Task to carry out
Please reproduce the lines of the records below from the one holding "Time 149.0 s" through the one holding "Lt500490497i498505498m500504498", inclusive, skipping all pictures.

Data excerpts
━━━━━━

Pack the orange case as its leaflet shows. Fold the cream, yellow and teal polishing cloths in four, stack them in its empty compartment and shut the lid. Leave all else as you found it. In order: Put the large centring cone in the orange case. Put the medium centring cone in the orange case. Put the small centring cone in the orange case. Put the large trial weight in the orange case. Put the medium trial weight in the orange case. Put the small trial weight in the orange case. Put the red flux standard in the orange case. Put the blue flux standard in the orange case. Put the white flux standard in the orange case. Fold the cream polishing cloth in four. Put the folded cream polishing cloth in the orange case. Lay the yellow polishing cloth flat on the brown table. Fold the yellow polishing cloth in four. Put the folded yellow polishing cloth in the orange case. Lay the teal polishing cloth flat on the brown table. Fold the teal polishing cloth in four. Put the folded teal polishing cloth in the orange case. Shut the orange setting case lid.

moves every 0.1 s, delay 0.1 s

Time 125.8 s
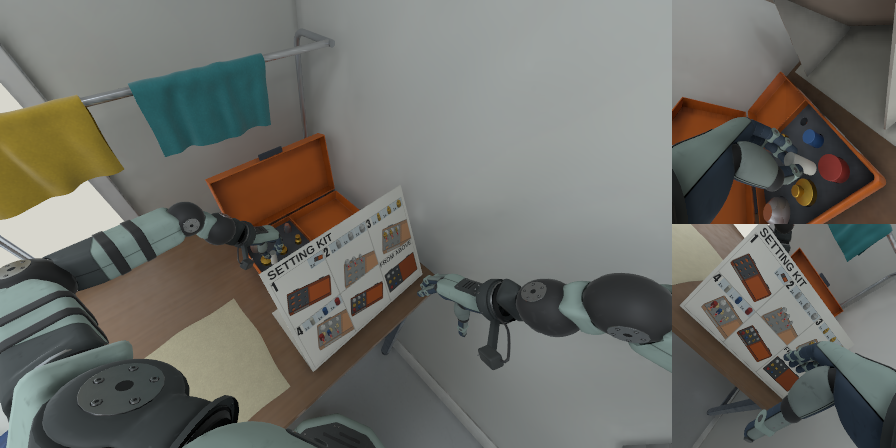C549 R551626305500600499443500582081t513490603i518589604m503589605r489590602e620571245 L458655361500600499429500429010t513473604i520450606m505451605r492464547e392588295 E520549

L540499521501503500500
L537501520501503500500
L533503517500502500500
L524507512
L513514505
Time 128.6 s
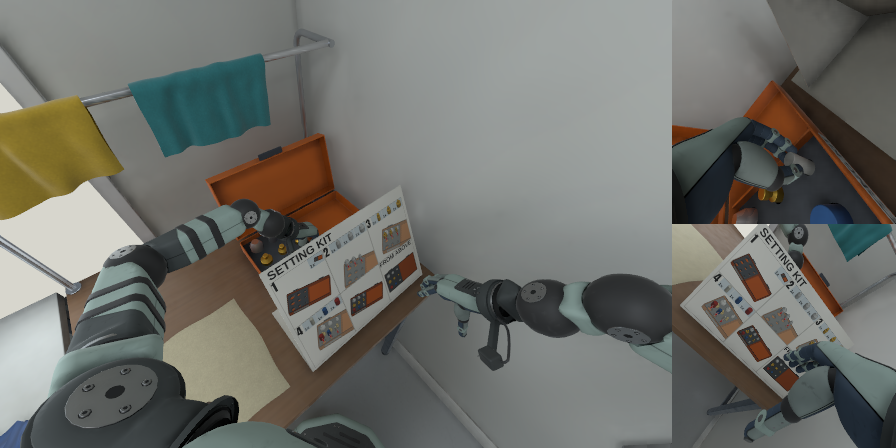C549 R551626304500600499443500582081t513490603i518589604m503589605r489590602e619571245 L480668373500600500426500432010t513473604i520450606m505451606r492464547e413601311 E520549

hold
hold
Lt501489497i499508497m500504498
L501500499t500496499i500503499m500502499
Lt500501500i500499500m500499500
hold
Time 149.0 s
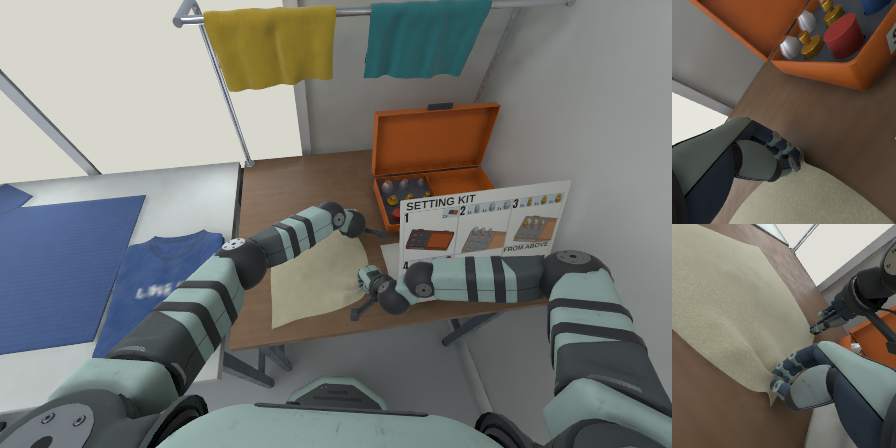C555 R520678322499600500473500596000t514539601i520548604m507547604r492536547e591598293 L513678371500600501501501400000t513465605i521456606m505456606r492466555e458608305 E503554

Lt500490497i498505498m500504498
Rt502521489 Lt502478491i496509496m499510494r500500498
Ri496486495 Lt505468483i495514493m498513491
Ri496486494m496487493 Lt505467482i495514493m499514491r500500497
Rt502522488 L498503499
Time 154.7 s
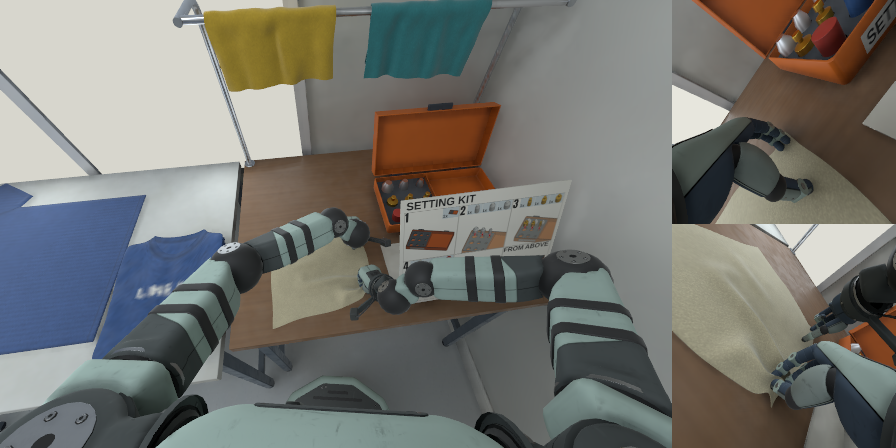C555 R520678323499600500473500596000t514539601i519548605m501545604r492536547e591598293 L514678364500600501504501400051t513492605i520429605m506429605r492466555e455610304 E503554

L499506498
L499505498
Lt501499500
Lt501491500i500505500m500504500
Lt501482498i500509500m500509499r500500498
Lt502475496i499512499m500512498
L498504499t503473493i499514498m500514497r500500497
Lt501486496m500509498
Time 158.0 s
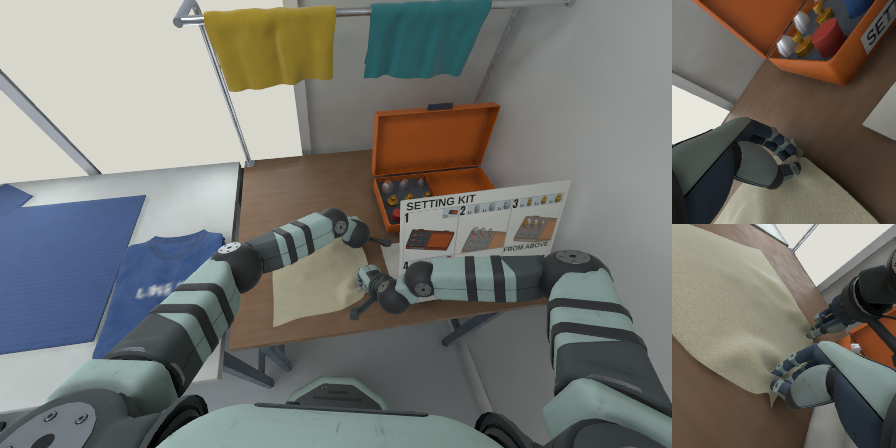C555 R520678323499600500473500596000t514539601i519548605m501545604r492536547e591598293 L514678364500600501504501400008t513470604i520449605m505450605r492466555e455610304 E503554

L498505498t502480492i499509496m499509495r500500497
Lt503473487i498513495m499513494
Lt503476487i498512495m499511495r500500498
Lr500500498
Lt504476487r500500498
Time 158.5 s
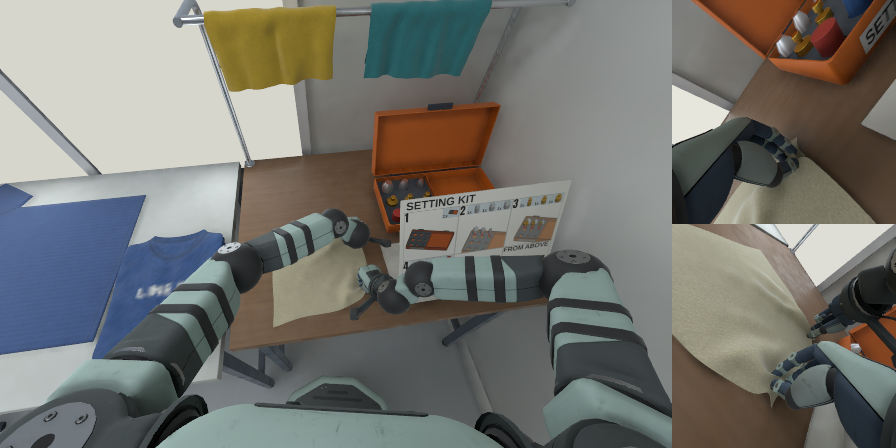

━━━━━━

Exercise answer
Time 149.0 s
C555 R520678322499600500473500596000t514539601i520548604m507547604r492536547e591598293 L513678371500600501501501400000t513465605i521456606m505456606r492466555e458608305 E503554

Lt500490497i498505498m500504498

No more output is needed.